Income Tax News: The opportunity to avoid taxes for individuals in the workforce or business owners will begin on April 1, 2024, for the upcoming fiscal year. In addition to providing tax benefits, a solid tax-saving investment strategy offers the possibility of earning income that is tax-free. Provisions for deductions pertaining to various investments, savings, and costs that the taxpayer may have incurred during a financial year are found in the Income Tax Act, 1961.
Understanding Taxation Across Investments
Different investments and asset classes are subject to various taxation. For this reason, it becomes crucial for investors to arrange their portfolio in a way that aligns with their own financial objectives and accounts for the possible tax liability. These are a few choices that can lower your tax liability.
Unlocking Tax Benefits with Fixed Deposits
You can benefit greatly if you plan and invest in a fixed deposit with the goal of reducing your tax liability. You can benefit from a tax deduction through an FD of up to Rs 1.5 lakh under Section 80C.
Government-Controlled Schemes
An individual can save up to Rs 1.5 lakh in taxes on their entire yearly income by participating in government-controlled schemes under Section 80C of the Income Tax Act. Investments in the Public Provident Fund (PPF), Senior Citizens Savings Scheme (SCSS), Sukanya Samriddhi Yojana (SSY), National Pension Scheme (NPS), and National Pension Scheme (NPS) are eligible to receive the discount.
Leveraging Home Loan Repayments
A tax deduction of up to Rs 1.5 lakh can be claimed under Section 80C for the amount of annual income used to pay back the loan’s principle. In addition, under Section 24(B), a reimbursement of up to Rs 2 lakh is available on the interest payment amount. Section 24 offers tax incentives if the house is finished within five years (B). Likewise, Section 80EEA provides greater tax savings for first-time home builders.

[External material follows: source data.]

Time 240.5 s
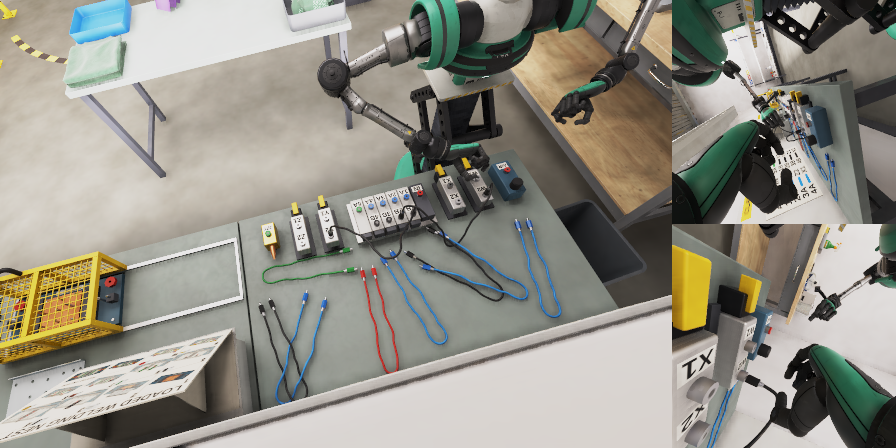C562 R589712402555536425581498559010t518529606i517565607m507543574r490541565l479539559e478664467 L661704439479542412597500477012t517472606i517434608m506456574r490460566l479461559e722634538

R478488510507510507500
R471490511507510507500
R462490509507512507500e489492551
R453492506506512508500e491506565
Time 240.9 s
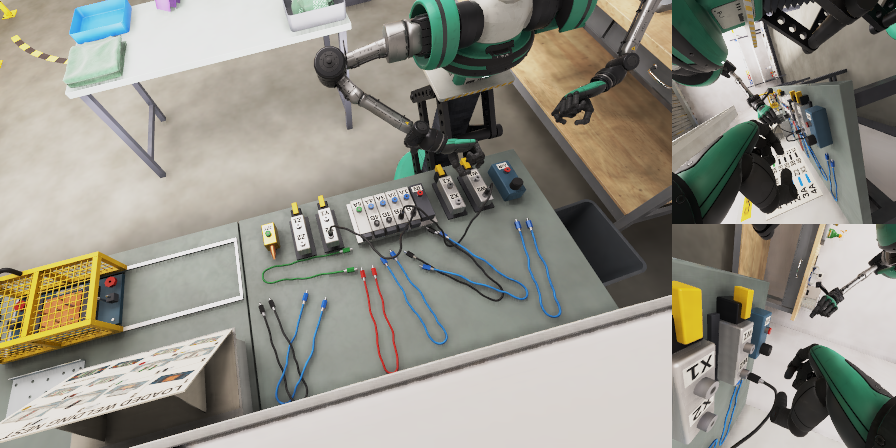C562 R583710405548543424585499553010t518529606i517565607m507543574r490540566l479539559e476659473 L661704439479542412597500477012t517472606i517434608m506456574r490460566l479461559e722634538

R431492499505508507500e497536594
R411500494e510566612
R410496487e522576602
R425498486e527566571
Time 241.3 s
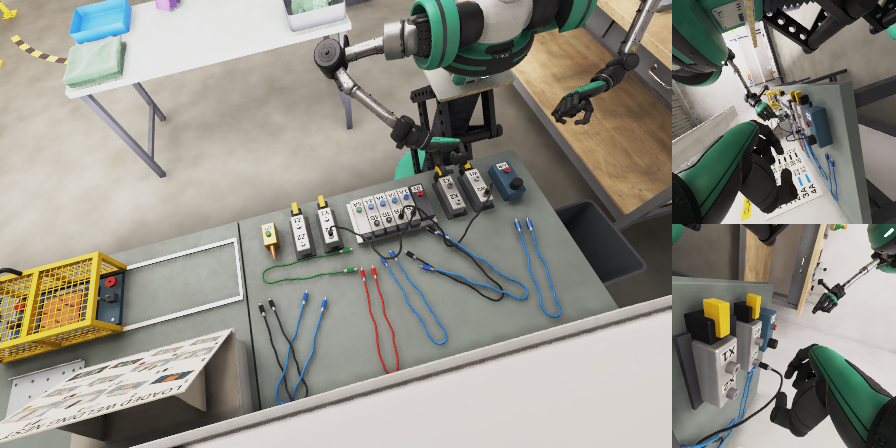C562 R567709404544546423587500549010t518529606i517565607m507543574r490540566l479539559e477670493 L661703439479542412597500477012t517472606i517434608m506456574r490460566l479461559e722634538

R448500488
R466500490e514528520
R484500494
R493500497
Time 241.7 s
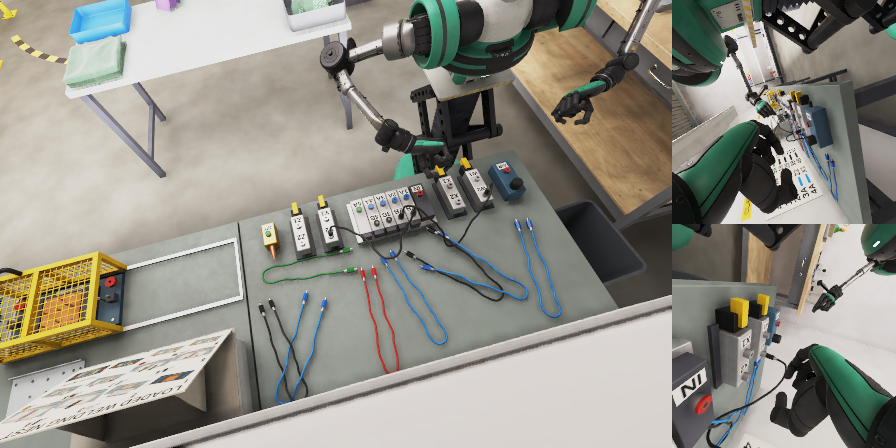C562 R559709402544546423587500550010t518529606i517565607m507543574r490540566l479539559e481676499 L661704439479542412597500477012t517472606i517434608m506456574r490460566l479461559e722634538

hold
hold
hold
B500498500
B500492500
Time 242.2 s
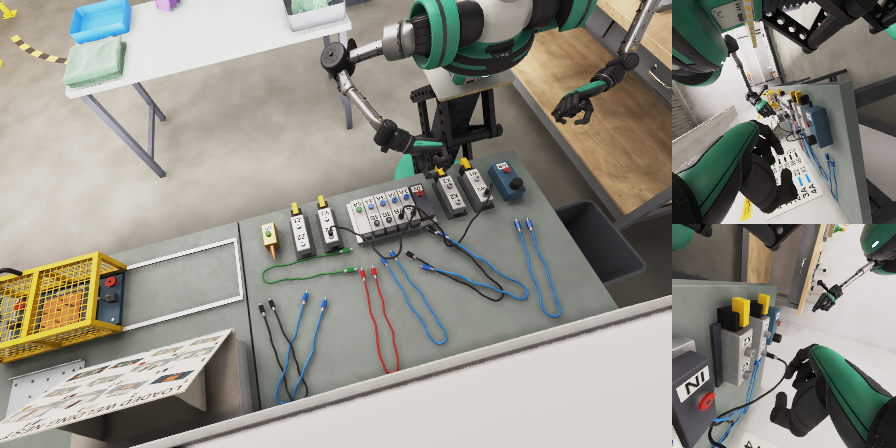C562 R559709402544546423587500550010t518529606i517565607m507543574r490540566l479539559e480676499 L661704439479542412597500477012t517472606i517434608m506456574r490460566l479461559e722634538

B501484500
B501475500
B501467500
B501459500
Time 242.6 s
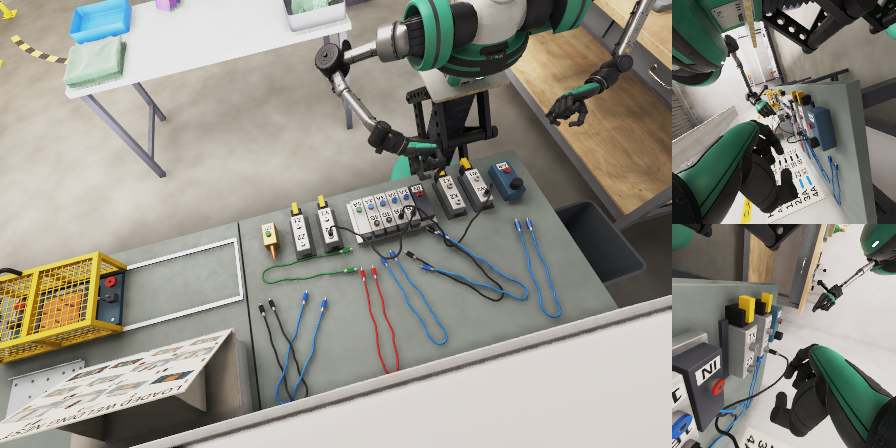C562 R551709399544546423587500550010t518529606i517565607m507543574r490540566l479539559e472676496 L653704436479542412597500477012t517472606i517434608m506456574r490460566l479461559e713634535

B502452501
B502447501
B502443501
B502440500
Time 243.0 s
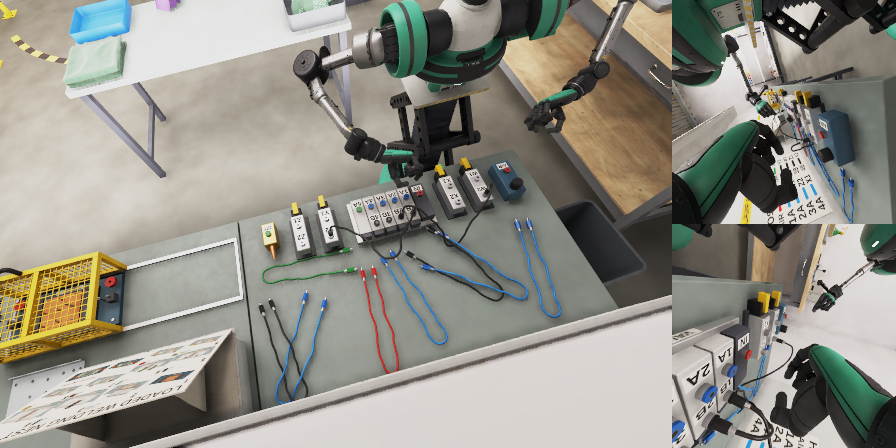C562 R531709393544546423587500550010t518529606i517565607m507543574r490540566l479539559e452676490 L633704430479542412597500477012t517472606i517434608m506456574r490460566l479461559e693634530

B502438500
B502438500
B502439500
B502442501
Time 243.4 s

ULIPs and Premiums under Section 80C
Policyholders who purchase market-linked insurance plans (ULIPs) or standard life insurance benefit from lower premium taxes. Section 80C governs the amount of the premium that was paid. In contrast, Section 10(10D) governs the amount received upon the policyholder’s death or the expiration of the policy term, whichever occurs first.
Tax-Efficient Life Insurance
HDFC’s Click2Protect Super One such non-linked, non-participating individual life insurance product is life, which you can invest in to meet your particular needs while also saving money on taxes. This is a highly unique kind of insurance where adjustments are made based on requirements. This insurance allows you to accomplish all of these things, including extending the policy term and increasing coverage following marriage or the birth of a child.

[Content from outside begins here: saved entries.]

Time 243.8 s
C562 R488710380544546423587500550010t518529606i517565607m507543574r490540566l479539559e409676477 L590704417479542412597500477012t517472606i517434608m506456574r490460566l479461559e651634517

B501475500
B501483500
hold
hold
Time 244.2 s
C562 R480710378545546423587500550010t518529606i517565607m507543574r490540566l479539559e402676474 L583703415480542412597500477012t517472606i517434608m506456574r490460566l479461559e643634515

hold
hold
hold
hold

Flexible Policy Adjustments for Life’s Uncertainties
This model allows for a great deal of flexibility in policy adjustments. The policyholder has the option to modify his life insurance and obtain coverage for eventualities such as terminal illness and abrupt death. When the insurance matures, the individual who selected the Return of Premium option receives his whole premium payment back.
In the sad event that the insured passes away suddenly before the policy expires, an additional sum is paid to them. In the event that an incurable condition is discovered, this insurance plan additionally offers assistance with Acceleration of Death Benefit up to the age of 80.
National Pension Scheme
Investing in this scheme currently offers tax avoidance while investment as well as financial assistance in the form of a pension after retirement. Apart from the Income Tax Section 80C, an extra exemption of Rs 50,000 can be claimed under Section 80CCD (1B). As a result, you can deduct from your taxable income up to Rs. 2 lakh for NPS investments.
Sukanya Samriddhi Yojana
Any bank or post office will allow you to open an account in your daughter’s name under the Sukanya Samriddhi Yojana if she is under ten years old. You can invest as little as Rs 250 and as much as Rs 1.50 lakh a year in this. At the moment, it receives 7.6% interest annually. As soon as the daughter turns 21, this account matures. This just requires the money to be deposited for a period of 14 years.